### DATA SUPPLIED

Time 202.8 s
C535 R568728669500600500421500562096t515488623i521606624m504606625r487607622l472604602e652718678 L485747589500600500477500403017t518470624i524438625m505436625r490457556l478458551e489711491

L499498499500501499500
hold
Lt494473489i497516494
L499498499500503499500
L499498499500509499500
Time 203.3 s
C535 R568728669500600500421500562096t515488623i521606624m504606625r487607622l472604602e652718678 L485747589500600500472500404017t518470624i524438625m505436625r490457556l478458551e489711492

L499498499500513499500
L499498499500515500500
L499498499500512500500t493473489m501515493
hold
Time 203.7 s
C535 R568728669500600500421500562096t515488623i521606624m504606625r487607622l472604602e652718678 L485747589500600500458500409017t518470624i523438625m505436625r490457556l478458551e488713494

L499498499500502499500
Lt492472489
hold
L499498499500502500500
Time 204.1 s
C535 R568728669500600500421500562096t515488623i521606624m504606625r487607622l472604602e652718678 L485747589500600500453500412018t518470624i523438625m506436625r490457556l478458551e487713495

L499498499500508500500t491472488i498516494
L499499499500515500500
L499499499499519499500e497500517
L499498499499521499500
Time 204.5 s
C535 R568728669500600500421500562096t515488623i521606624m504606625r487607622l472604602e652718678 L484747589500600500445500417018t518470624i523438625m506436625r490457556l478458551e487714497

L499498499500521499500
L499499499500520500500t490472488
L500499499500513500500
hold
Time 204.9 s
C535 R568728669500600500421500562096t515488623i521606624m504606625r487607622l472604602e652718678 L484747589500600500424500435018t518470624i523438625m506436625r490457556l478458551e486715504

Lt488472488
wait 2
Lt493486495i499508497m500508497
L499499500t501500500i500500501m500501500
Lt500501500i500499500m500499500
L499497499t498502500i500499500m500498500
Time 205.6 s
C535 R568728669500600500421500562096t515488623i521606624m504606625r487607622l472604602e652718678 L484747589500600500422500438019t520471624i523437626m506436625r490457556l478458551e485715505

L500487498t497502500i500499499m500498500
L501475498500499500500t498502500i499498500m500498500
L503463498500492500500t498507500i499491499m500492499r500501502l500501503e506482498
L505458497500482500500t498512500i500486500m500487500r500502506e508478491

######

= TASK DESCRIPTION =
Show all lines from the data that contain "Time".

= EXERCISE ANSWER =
Time 202.8 s
Time 203.3 s
Time 203.7 s
Time 204.1 s
Time 204.5 s
Time 204.9 s
Time 205.6 s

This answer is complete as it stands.